Seaton 01 - The Redemption of Alexander Seaton
Page 8
When he could, Archie wrote to me, a small handful of letters I kept with me still. He wrote of the fighting, of the filth, the privations, the brutality of the Habsburgs and the suffering of the peasants. And he wrote of maps. Archie, who had been hard put to attend one lecture in three in our college days, fell upon the art of cartography with a passion. He learnt the art and its uses from students of the new French and German military schools. He used spies and eventually went himself, under cover of disguise, into enemy territory to chart and learn the lie of the land. At the time I had marvelled at the letters, at Archie’s enthusiasm for this new type of knowledge, and I had marvelled at the knowledge itself. And I knew what the documents Baillie Buchan was holding out towards me very probably meant. The baillie knew it too, but would have it from my mouth.
‘Why do you think Patrick Davidson drew these maps, Mr Seaton?’
The room fell silent. There could be but one answer that made any sense. What Davidson had drawn was a plan for an invasionary force, landing on the Moray coast and marching – marching where else but southwards – to Aberdeen, to Edinburgh, to London itself, but first by way of Strathbogie. Strathbogie, the centre of Gordon power, the heartland of the Marquises of Huntly, commanding the North East, and ever ready to rise, in concert with their sovereign or against, in the name of Rome. Forfeiture, banishment, death on the battlefield or by the executioner’s axe had failed to slake the thirst of the Gordons for a return of Scotland to the thrall of the papacy. And Strathbogie lay not twenty miles from where we stood. But I would not lay that charge at one I had never met, whom I had already so wronged, and who could no longer answer in his own defence.
It mattered little: the words that stuck in my throat came soon enough from the baillie’s mouth. ‘I think it is evident, is it not, Mr Seaton, that Patrick Davidson was a papist spy?’
He had dropped the words into a silent room and opened the door to a tempest. As I tried to frame some response, Gilbert Grant stood up, rage and dismay contending in him for the ascendancy. ‘That is an outrage, Buchan, that the boy should stand accused of such a deed. He had a thirst for knowledge, for that you would condemn him as a papist and a spy?’ He turned imploring eyes on me. ‘Alexander, tell them, tell them what nonsense they speak …’ But my old colleague’s voice fell away, drowned out by the silence of the certainty that now filled the room.
The notary was the first to speak. ‘I think it well that these papers be kept in a place of security. I propose, Provost, that after we have made more particular examination of these documents, the chest be placed under lock and key in the charter room here in the tolbooth.’
The provost assented, having come to himself somewhat. Thomas Stewart and I lifted the chest to the table, away from the fire, which Walter Watt called to have lit. The baillie told the apothecary he might leave us, with a strict admonition that he should spread no word of this conference. He also spoke a word, an unaccustomed kindly word, to Gilbert Grant, that he need not tarry with us longer if he did not wish to. My elderly colleague rose stiffly. ‘I will go gladly, for I have not the stomach for this. He was a fine boy, a fine boy.’

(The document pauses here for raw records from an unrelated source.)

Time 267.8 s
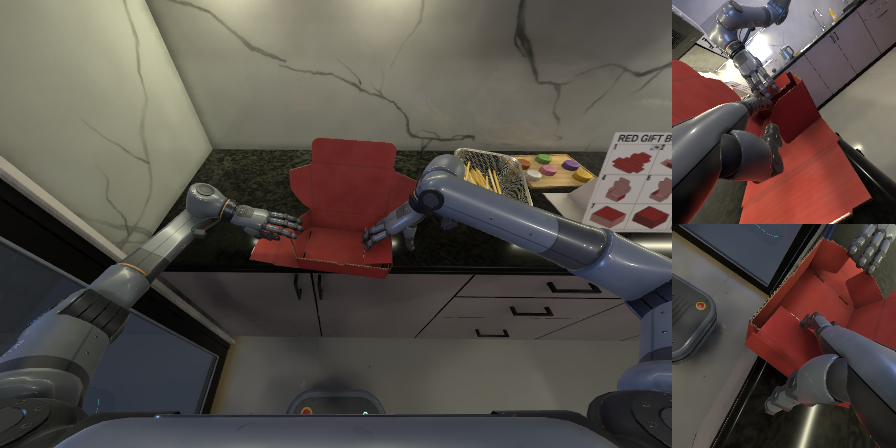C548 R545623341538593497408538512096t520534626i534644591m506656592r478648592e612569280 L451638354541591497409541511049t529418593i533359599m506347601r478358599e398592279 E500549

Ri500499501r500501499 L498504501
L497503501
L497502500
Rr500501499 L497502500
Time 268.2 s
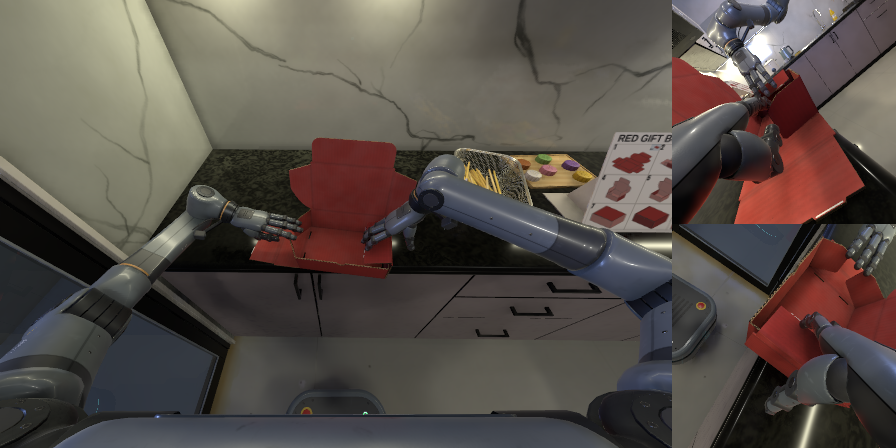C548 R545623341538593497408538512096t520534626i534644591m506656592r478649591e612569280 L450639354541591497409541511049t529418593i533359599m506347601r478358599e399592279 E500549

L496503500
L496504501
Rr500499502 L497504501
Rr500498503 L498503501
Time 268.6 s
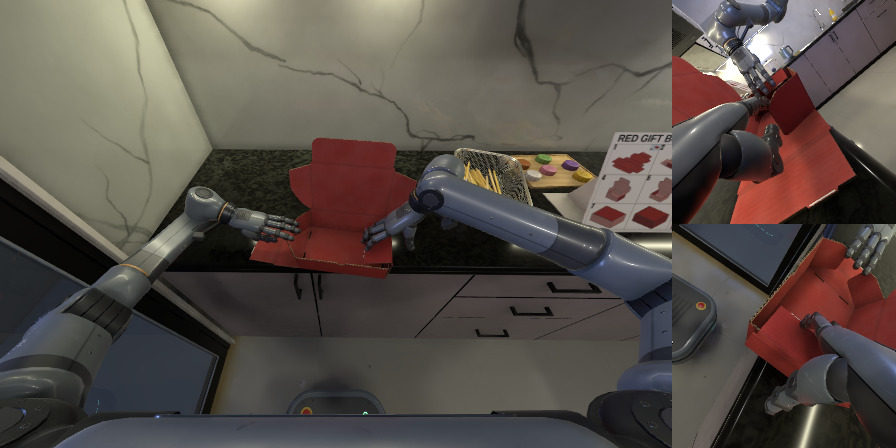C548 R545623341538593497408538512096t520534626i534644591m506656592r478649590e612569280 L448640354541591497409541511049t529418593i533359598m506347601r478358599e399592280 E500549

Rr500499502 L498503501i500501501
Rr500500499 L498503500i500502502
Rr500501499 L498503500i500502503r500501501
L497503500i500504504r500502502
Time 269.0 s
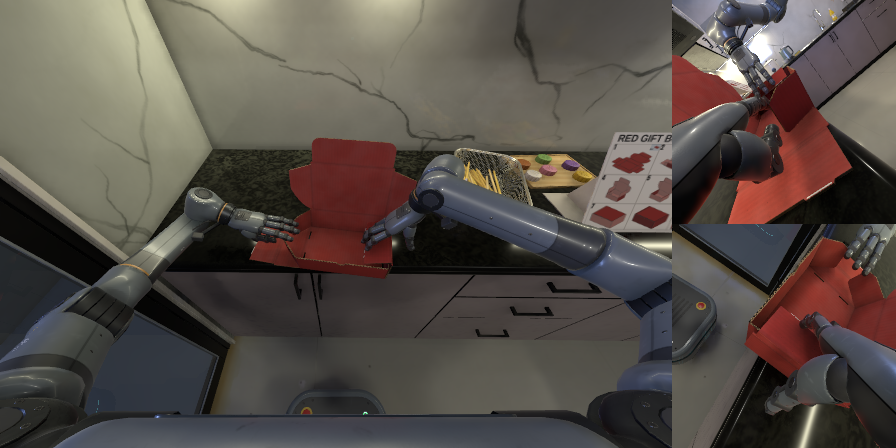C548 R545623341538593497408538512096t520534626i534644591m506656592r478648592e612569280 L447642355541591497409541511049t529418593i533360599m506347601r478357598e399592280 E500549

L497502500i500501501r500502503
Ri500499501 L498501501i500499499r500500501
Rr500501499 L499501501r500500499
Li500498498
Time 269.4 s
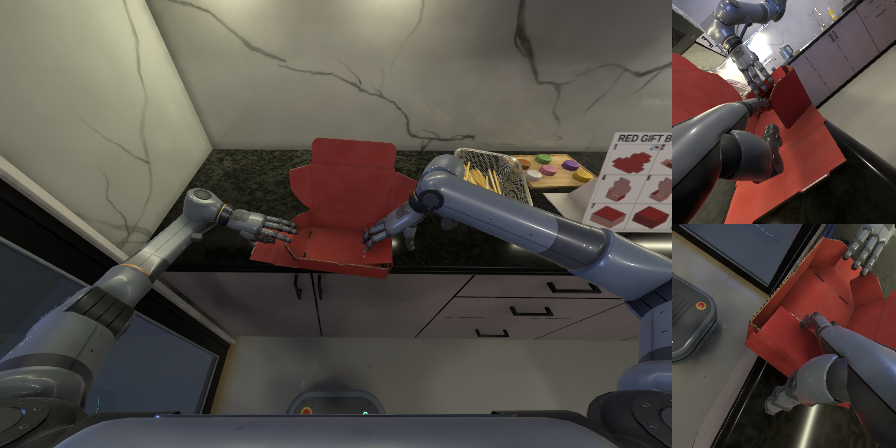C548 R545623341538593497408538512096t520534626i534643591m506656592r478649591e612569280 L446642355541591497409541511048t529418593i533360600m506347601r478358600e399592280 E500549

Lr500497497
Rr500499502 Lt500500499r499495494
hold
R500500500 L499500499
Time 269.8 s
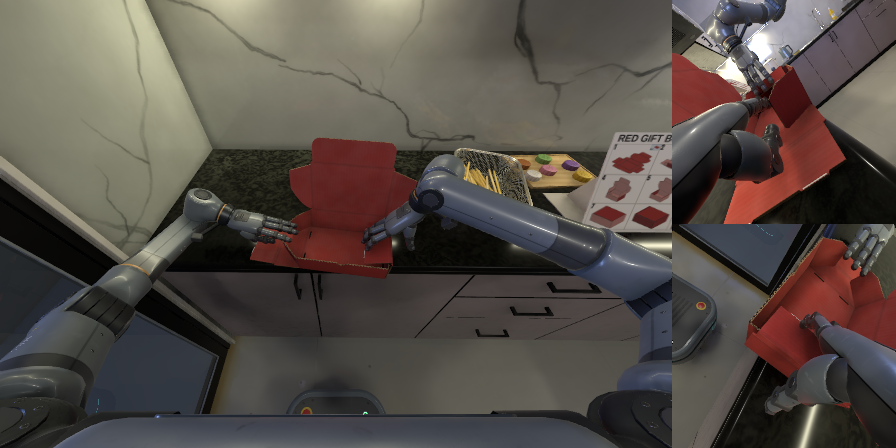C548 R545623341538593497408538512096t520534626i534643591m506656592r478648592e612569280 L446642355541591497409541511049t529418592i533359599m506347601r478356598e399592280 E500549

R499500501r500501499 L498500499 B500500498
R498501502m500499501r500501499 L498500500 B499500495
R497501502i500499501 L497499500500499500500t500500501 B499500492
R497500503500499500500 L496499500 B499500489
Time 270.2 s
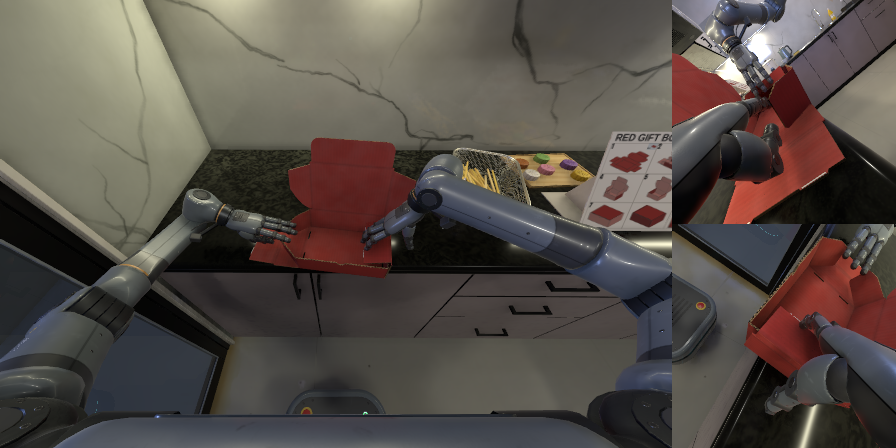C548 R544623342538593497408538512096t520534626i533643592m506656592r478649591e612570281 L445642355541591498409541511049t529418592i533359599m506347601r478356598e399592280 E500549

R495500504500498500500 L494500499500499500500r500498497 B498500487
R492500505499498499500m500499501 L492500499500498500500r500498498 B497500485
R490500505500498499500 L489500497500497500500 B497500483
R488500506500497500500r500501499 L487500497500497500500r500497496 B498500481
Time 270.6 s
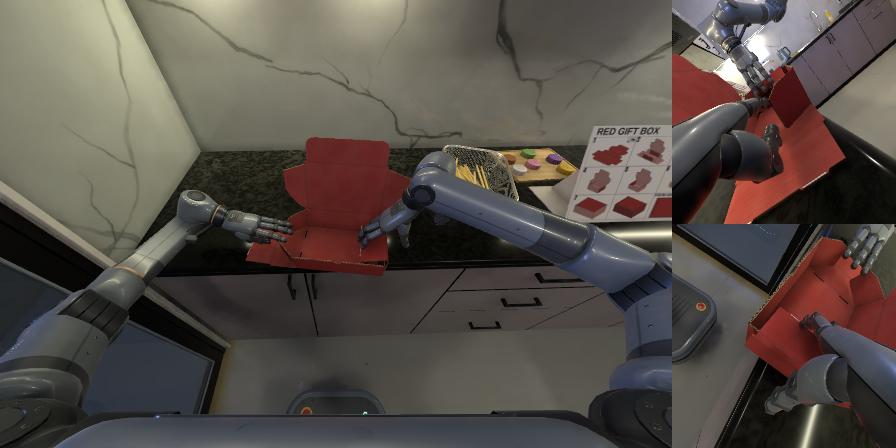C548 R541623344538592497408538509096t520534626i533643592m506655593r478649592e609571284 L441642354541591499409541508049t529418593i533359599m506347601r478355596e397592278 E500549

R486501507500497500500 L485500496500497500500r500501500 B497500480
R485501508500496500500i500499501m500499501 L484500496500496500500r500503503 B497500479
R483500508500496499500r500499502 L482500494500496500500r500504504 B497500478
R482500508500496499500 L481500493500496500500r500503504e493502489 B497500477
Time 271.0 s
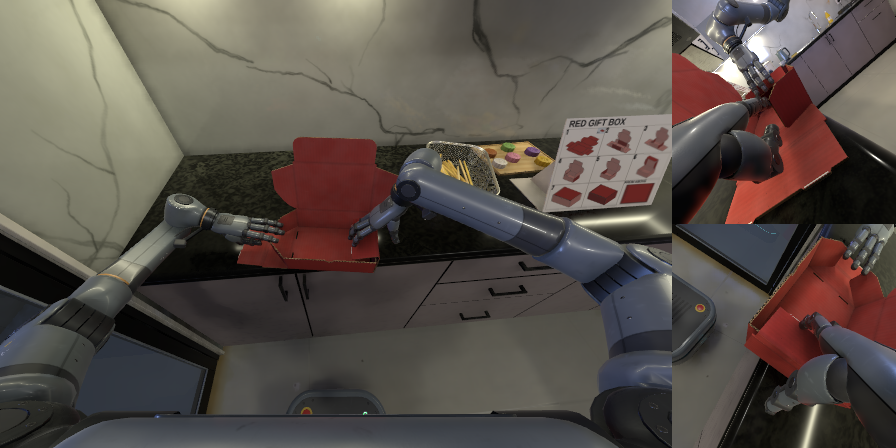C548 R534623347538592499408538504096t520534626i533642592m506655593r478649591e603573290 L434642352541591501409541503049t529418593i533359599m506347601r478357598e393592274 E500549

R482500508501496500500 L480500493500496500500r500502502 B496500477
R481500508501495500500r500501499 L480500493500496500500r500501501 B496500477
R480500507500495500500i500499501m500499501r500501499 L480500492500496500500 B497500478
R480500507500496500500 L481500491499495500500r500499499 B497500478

The provost clasped his hand firmly. ‘Thank you, Gilbert. You do him justice.’ As Grant and Arbuthnott were leaving, the serjeant was told to have the minister fetched. This again was the suggestion of Thomas Stewart, and although the baillie and the provost, I was sure, would have objected if they could, we all assented that it was right that the minister should be informed of what had been found. The provost then took his accustomed seat at the head of the table and invited the rest of us to be seated also.
It was not long before the minister appeared. As Mr Guild somewhat breathlessly removed his hat and cloak, the notary commenced on an abbreviated account of what had transpired at the search of Patrick Davidson’s room.
The minister looked truly astonished. ‘A spy? A papist, I will not believe it!’ No mention of papist had been made by Thomas Stewart, for none was needed. What other enemy could our country have? The minister looked to his brother-in-law. ‘Provost, this cannot be true, man: he was your nephew.’
The provost, who had sat silently throughout Thomas Stewart’s narrative, maintained his composure. ‘I would rather lose my own life than believe it. Never has there been such a taint on my family name. Never. No hint of Romanism, of disloyalty to Church or Crown has ever attached itself to me or mine. I pray to God that it be not true, for the boy’s sake and for the memory of his aunt that is dead, for she loved the child to distraction, and he her.’
To my surprise, the baillie, who was not much given to sentiment, added his voice in agreement. ‘It is known and well remembered that she did. And never did a child have a more Christian example before his eyes. If it be found that the boy did stray into the path of Rome, no blame will attach itself to her memory.’
The minister, ever ready to set himself at odds with Buchan, did not altogether like this. ‘Nor yet to that of the provost, Baillie Buchan. Or to his family.’ In all this, as in all else, the Reverend Mr Guild’s concern was for himself. He was never slow to recall to all who listened that his own sister was now the provost’s wife, but any hint of dabbling with Rome by that family might leave its mark on himself. For Walter Watt, perhaps, the risk was greater. He had worked his whole life to garner position, influence, wealth and power, and aimed higher still than the provostship of Banff. What of all he had gained in this great life’s work would be left to him if his family name should be tainted with the odour of treachery? He could not even approximate to the position of the Marquises of Huntly, forgiven again and again by their indulgent monarchs. The king did not know Walter Watt, Provost of Banff, from any other middling creature in his kingdoms. Both for Watt and for his brother-in-law the minister, the revelation of Patrick Davidson as a papist spy would be a personal disaster.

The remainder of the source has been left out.